A brinicle can, under the proper conditions, reach down to the seafloor. To do so, the supercold brine from the pack ice overhead must continue to flow, the surrounding water must be significantly less saline than the brine, the water cannot be very deep, the overhead sea ice pack must be still, and currents in the area must be minimal or still. If the surrounding water is too saline, its freezing point will be too low to create a significant amount of ice around the brine plume. If the water is too deep, the brinicle is likely to break free under its own weight before reaching the seafloor. If the icepack is mobile or currents too strong, strain will break the brinicle.

Under the right conditions, including favorable ocean floor topography, a brine pool may be created. However, unlike brine pools created by cold seeps, brinicle brine pools are likely to be very transient as the brine supply will eventually cease.

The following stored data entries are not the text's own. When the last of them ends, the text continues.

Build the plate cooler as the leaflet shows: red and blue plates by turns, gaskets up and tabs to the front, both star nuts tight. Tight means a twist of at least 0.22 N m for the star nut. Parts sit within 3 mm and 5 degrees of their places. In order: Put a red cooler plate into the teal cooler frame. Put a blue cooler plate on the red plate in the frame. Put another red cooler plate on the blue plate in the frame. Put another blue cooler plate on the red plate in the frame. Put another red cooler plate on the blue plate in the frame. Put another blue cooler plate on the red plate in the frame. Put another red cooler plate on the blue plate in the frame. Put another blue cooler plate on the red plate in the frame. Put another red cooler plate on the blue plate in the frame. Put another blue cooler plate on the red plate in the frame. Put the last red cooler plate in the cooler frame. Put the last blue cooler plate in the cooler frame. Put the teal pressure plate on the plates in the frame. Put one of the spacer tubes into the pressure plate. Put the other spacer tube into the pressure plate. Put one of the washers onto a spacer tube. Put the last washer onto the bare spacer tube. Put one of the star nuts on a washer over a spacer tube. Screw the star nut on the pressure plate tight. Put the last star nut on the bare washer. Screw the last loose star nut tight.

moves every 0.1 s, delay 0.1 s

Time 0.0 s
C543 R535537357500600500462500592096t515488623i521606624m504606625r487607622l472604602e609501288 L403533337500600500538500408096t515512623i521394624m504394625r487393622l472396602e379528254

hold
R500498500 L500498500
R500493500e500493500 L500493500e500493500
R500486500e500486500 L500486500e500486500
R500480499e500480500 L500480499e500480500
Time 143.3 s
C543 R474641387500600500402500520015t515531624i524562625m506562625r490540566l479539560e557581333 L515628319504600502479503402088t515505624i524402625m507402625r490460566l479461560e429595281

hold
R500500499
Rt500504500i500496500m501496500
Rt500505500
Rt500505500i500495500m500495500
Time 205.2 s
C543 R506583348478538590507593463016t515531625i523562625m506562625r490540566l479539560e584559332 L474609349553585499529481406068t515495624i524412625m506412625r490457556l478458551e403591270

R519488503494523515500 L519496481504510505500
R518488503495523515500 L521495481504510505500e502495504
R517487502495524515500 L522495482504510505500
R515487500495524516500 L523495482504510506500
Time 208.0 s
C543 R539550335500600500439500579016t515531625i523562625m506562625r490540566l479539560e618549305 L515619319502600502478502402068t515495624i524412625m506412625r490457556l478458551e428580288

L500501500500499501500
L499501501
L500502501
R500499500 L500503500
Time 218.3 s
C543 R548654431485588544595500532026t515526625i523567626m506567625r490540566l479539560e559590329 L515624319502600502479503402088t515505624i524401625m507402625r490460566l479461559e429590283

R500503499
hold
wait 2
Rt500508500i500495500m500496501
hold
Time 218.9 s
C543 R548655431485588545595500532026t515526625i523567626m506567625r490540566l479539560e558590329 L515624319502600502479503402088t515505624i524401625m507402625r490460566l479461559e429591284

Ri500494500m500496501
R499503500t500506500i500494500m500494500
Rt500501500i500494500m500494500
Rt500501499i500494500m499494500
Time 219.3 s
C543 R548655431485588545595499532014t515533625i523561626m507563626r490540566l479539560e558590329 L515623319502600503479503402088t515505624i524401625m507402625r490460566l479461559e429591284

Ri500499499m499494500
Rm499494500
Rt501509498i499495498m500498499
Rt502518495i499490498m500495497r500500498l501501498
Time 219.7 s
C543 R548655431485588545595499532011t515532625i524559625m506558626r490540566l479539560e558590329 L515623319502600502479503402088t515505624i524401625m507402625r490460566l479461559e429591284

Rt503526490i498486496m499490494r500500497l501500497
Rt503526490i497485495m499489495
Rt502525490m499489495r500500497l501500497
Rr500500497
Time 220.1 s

On reaching the seafloor, it will continue to accumulate ice as surrounding water freezes. The brine will travel along the seafloor in a down-slope direction until it reaches the lowest possible point, where it will pool. Any bottom-dwelling sea creatures, including starfish or sea urchins, can be encased in this expanding web of ice and be trapped, ultimately freezing to death.

==Research history==
Brinicles have been known since the 1960s. The generally accepted model of their formation was proposed by the US oceanographer Seelye Martin in 1974. The formation of a brinicle was first filmed in 2011 by producer Kathryn Jeffs and cameramen Hugh Miller and Doug Anderson for the BBC series Frozen Planet. The first numerical model for a brinicle formation was developed in 2023 by researchers at the National University of Colombia in collaboration with the Lawrence Livermore National Laboratory.